The United States which advocates racial equality and opposes “all forms of discrimination” as one of its major planks of its foreign policy has a long way to go to bring racial equality in its own land. Washington often mediates in other nations to settle their racial and ethnic disparities – even proposing political packages – as a corner stone of its human rights policy. Nevertheless the story on ethnic parity/disparity/equality/discrimination in the United States could be a lessen to many other countries who are at the receiving end of Washington’s endless lectures.

The facts and statistics given below how the 13% ethnic minority of the Black community in the United States are engulfed in total discrimination is startling, and one could see how this ethnic discrimination is institutionalized in the American system.

In this account we have not touched the ongoing indiscriminate killing of Blacks in the hands of White law enforcement officers that has engulfed many cities with protest marches.

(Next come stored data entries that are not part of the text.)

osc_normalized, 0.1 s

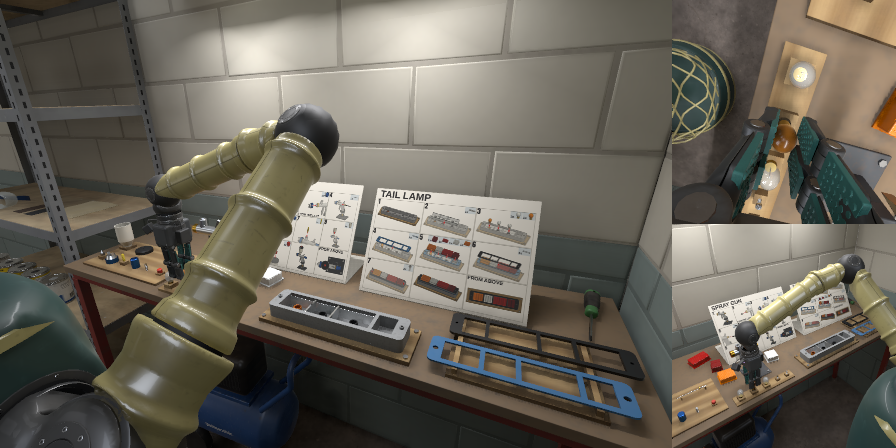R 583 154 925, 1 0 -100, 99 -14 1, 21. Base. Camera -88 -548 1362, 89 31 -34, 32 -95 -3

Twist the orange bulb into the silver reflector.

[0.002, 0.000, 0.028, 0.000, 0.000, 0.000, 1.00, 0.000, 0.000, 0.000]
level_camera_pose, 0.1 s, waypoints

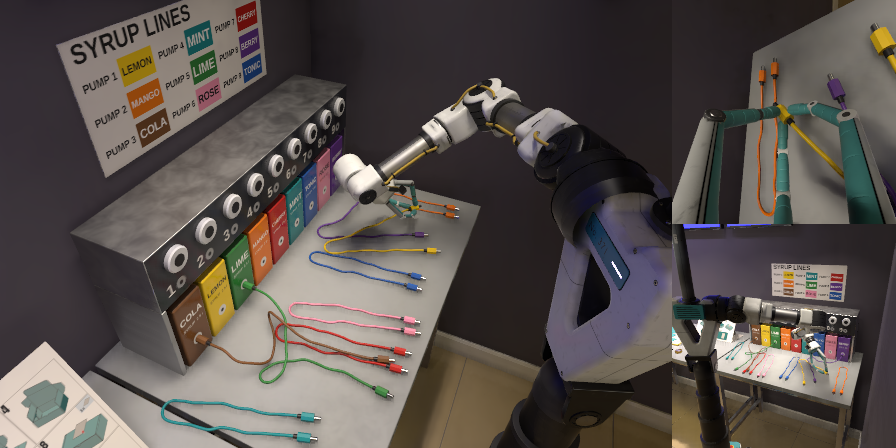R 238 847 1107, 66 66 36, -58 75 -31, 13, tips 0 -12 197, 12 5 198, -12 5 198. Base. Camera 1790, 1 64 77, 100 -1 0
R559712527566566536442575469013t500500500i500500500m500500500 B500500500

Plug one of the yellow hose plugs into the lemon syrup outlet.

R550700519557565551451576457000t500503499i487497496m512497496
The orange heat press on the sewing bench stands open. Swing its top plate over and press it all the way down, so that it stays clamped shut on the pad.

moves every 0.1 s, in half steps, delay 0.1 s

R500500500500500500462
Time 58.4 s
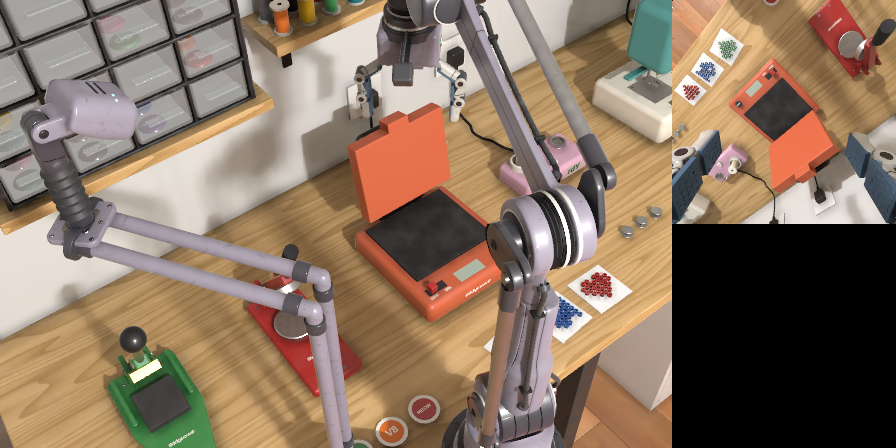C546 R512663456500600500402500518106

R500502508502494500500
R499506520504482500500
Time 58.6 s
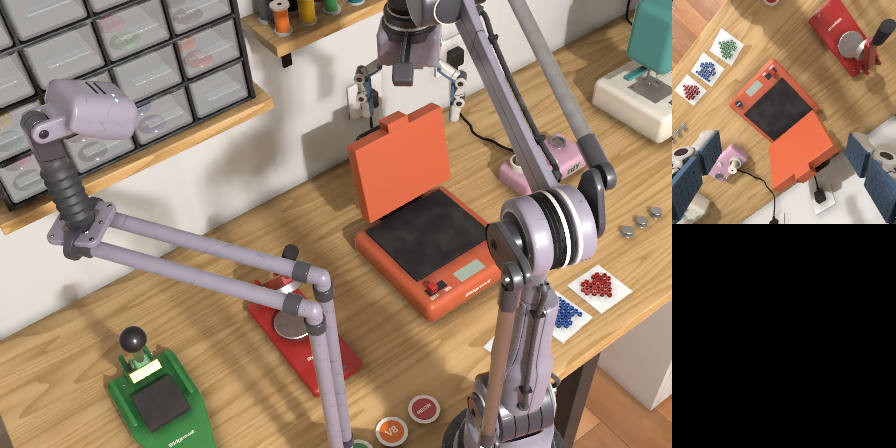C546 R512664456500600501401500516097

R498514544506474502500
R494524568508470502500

To start, the minority Black ethnic community is the hardest hit during the current COVID disaster. There are many reasons for that.

The lack of healthcare facilities, less economic opportunities, sub-standard educational facilities, extremely low-paying jobs, inadequate housing availability, widespread racism and discrimination, long-standing economic and health disparities between white people and the minority blacks have directly contributed to 35 percent of the Black community being affected by the Covid-19 despite the Blacks in the U.S. make-up just 13 percent of the overall population.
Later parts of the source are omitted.